Although the chronic pain market is largely saturated with reformulations of well-established molecules, developers continue to pursue products that have potential to fulfill the remaining unmet clinical need for analgesics that are well tolerated and can safely and effectively control pain over a long period of time. Historically, U.S. PCPs and pain specialists routinely prescribed strong opioid analgesics such as hydrocodone/acetaminophen (AbbVie’s Vicodin, generics) or controlled-release oxycodone (Purdue Pharma’s OxyContin) for the treatment of moderate to severe chronic noncancer pain. However, the use of opioids for the long-term management of chronic noncancer pain may decline as a result of increased public awareness of the prescription opioid abuse epidemic and the FDA’s introduction of the class-wide Risk Evaluation and Mitigation Strategy program in March 2013 for extended-release and long-acting opioid products. Unfortunately, the late-stage chronic pain pipeline is composed largely of reformulations of already-available molecules and features few agents that are truly novel.

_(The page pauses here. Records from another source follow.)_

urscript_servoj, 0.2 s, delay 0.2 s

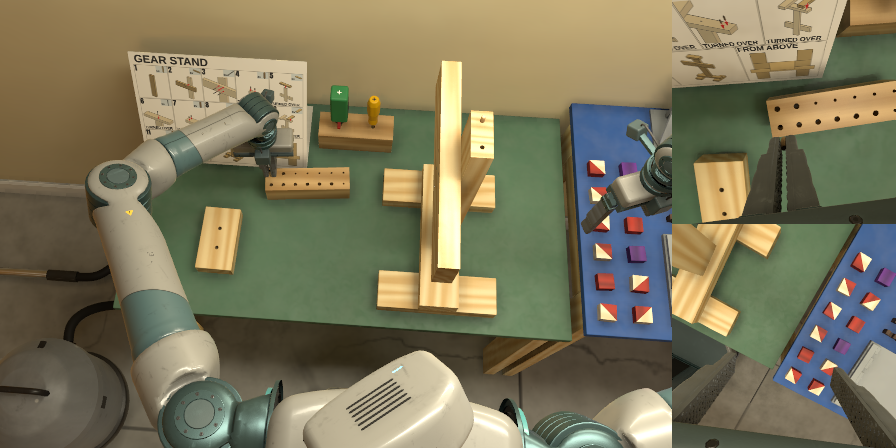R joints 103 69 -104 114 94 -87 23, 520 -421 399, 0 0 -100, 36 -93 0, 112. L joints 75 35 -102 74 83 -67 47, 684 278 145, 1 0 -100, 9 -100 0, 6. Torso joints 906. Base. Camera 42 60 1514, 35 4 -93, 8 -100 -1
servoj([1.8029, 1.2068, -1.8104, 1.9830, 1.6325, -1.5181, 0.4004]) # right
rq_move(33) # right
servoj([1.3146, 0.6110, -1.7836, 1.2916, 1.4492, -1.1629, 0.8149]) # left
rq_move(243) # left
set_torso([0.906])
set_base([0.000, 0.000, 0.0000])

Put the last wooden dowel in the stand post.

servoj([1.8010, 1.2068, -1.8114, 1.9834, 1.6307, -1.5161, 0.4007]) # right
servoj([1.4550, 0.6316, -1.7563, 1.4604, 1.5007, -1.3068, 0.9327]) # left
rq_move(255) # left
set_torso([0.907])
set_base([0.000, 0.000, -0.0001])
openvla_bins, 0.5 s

With the availability of multiple generic analgesic options, and with several key chronic pain therapies facing an end to their U.S. market exclusivity in the near term, factors driving treatment and reimbursement decisions in the United States are certain to change.
Key products in the chronic pain market include the following:
- Janssen Pharmaceuticals’ dual-acting opioid analgesic Nucynta ER (tapentadol ER), a mu-opioid receptor agonist and norepinephrine reuptake inhibitor that became available in 2011 for the management of moderate to severe chronic pain in adults when an around-the-clock opioid is needed for an extended period of time and was subsequently approved (in August 2012) for painful diabetic neuropathy, making it the first and only opioid approved for a neuropathic pain indication.

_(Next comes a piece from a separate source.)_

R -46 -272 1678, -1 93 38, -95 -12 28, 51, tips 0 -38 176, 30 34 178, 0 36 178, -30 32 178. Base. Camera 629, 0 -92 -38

- AstraZeneca/Pozen's Vimovo (naproxen/esomeprazole), a fixed-dose combination tablet containing the NSAID naproxen and the proton pump inhibitor esomeprazole that became available in 2009. Vimovo is indicated for the relief of the signs and symptoms of osteoarthritis, rheumatoid arthritis, and ankylosing spondylitis and to decrease the risk of developing gastric ulcers in patients at risk of developing NSAID-associated gastric ulcers.

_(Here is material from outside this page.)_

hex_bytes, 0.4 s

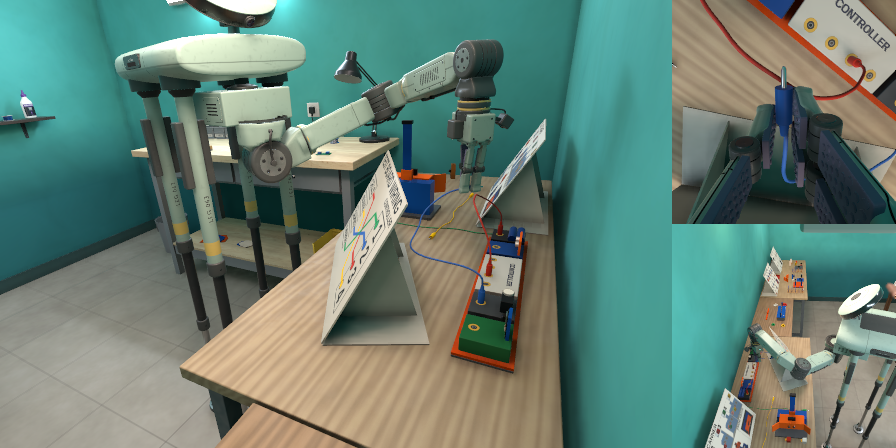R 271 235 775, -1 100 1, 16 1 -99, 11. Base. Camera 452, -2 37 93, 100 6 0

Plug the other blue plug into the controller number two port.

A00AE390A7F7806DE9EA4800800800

- Purdue’s BuTrans (buprenorphine transdermal patch), a seven-day transdermal patch delivering 5, 10, or 20 mcg/hr buprenorphine that became available in 2011 for the management of moderate to severe chronic pain in adults when a continuous, around-the-clock opioid is needed for an extended period of time.
In this report, we explore the use, reception, and formulary status of these key current and recently approved chronic pain therapies across multiple chronic pain populations in a survey of 70 primary care physicians (PCPs), 71 pain specialists, and 30 managed care organization directors. We also gauge payer and physician outlook toward four late-stage emerging therapies: Pfizer’s Remoxy, Pfizer’s tanezumab, Zogenix’s Zohydro, and BioDelivery Biosciences’ BEMA buprenorphine. By understanding the attitudes and expectations of prescribers and payers toward current, recently approved, and emerging chronic pain therapies, stakeholders can gain an understanding of the treatment paradigm and changing reimbursement climate for chronic pain.
Markets covered: United States.
Primary research: 70 PCPs, 71 pain specialists, 30 MCO pharmacy/medical directors.
Epidemiology: 2011, 2016, and 2021 prevalent cases of the following chronic pain populations are presented: cancer pain, chronic low back pain, fibromyalgia, chronic daily headache, chronic migraine, osteoarthritic pain, rheumatoid arthritis pain, and painful diabetic neuropathy.
Population segments: Where appropriate, our data and analyses are segmented by the following chronic pain populations: cancer pain, chronic low back pain, fibromyalgia, chronic daily headache, chronic migraine, osteoarthritic pain, rheumatoid arthritis pain, painful diabetic neuropathy, and postherpetic neuralgia.